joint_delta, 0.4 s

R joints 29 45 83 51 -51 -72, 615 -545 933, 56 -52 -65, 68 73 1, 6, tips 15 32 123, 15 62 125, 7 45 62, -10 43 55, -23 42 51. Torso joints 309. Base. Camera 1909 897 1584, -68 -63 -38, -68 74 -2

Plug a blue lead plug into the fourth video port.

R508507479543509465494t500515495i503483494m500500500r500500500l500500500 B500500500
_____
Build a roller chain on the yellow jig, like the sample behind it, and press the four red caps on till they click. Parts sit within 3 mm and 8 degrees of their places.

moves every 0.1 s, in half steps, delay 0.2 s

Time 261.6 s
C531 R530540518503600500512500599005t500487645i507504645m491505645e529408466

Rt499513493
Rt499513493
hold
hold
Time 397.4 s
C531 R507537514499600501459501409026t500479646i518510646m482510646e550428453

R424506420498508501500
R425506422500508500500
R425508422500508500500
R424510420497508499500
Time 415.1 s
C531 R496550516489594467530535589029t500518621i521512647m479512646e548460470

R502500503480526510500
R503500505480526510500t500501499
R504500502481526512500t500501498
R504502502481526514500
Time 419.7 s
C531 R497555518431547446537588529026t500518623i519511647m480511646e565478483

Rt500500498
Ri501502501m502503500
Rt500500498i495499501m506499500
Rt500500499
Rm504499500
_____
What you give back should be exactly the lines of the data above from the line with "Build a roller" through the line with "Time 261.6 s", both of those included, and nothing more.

Build a roller chain on the yellow jig, like the sample behind it, and press the four red caps on till they click. Parts sit within 3 mm and 8 degrees of their places.

moves every 0.1 s, in half steps, delay 0.2 s

Time 261.6 s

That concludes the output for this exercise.